Oil is a common lubricant used in various industries for the smooth operation of machinery and equipment. Natural oils, such as vegetable and mineral oils, are often preferred due to their eco-friendliness and low toxicity. However, the delivery of these oils can be challenging as they tend to separate from water-based carriers, making them difficult to apply uniformly. Emulsifiers are commonly added to oils to overcome this problem by stabilizing the oil-in-water emulsion. However, recent studies have shown that emulsifiers can have a negative impact on the lubricating properties of oils. As a result, emulsifier-free approaches are being developed to deliver natural oils for lubrication, which can lead to better lubrication performance.

Emulsifiers are surface-active agents that have a hydrophilic (water-loving) head and a hydrophobic (oil-loving) tail. They are commonly used to stabilize oil-in-water emulsions by adsorbing at the oil-water interface and reducing the interfacial tension. This allows the oil droplets to remain dispersed in the water-based carrier, making it easier to apply. However, emulsifiers can also affect the rheological properties of oils, such as viscosity and surface tension, which can have a negative impact on lubrication performance. Emulsifiers can also form a layer on the surface of the oil droplets, reducing their ability to interact with the metal surfaces, which can lead to increased wear and friction.

Emulsifier-free approaches to oil delivery are being developed to avoid these negative effects. One such approach is the use of surfactant-free emulsions (SFEs), which are stabilized by the natural surface-active agents present in the oil. These natural surfactants, such as phospholipids and free fatty acids, can adsorb at the oil-water interface and stabilize the emulsion without affecting the rheological properties of the oil. SFEs have been shown to have superior lubrication performance compared to emulsions stabilized with synthetic emulsifiers. For example, SFEs have been used to deliver vegetable oils for metal cutting and have been found to reduce wear and friction by up to 90% compared to conventional emulsions.

Another approach to emulsifier-free oil delivery is the use of microemulsions, which are thermodynamically stable, transparent mixtures of oil, water, and surfactants. Microemulsions can be formed without the use of high-energy input, such as ultrasonication, which is often required for the formation of conventional emulsions. This makes microemulsions easier and cheaper to produce. Microemulsions can also have a smaller droplet size compared to conventional emulsions, which can lead to better coverage and penetration of the oil into the metal surfaces. Microemulsions have been used to deliver mineral oils for lubrication and have been found to have better tribological properties compared to conventional emulsions.
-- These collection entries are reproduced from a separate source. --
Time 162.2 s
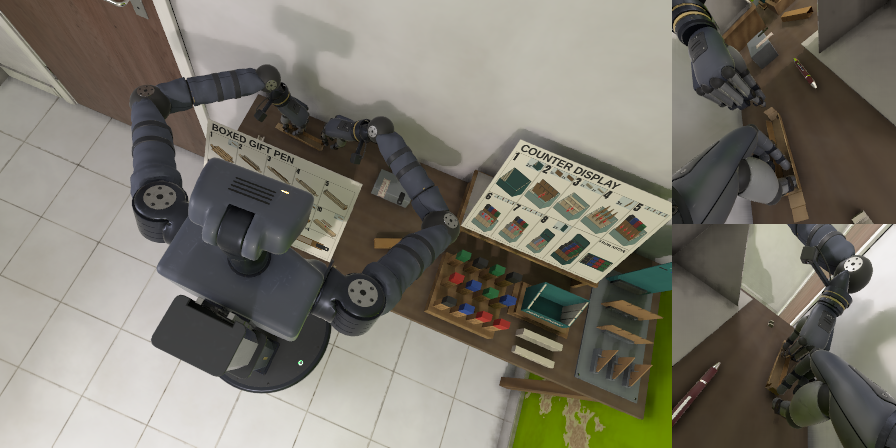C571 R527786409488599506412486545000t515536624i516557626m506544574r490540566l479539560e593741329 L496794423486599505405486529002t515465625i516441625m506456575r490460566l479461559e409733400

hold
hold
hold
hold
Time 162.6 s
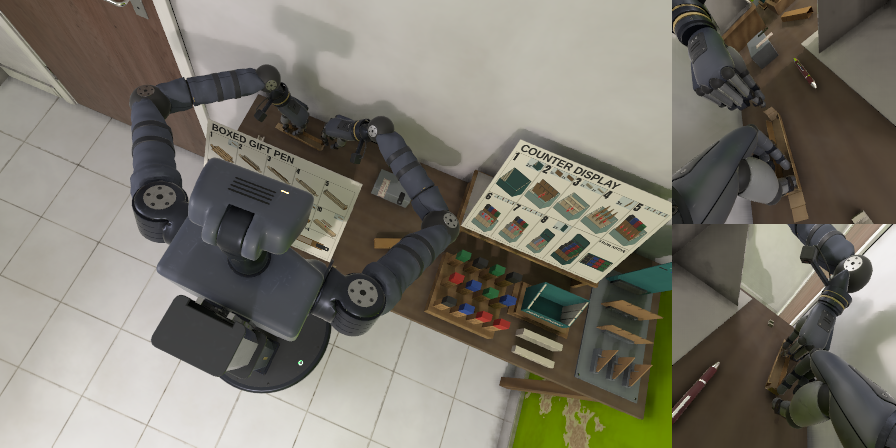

In conclusion, emulsifier-free approaches to oil delivery can lead to better lubrication performance compared to conventional emulsions stabilized with synthetic emulsifiers. Surfactant-free emulsions and microemulsions are two approaches that have shown promise in delivering natural oils for lubrication. These approaches can lead to reduced wear and friction, which can improve the durability and efficiency of machinery and equipment. The use of natural oils for lubrication can also reduce the environmental impact of industrial processes by reducing the use of synthetic lubricants, which are often toxic and non-biodegradable.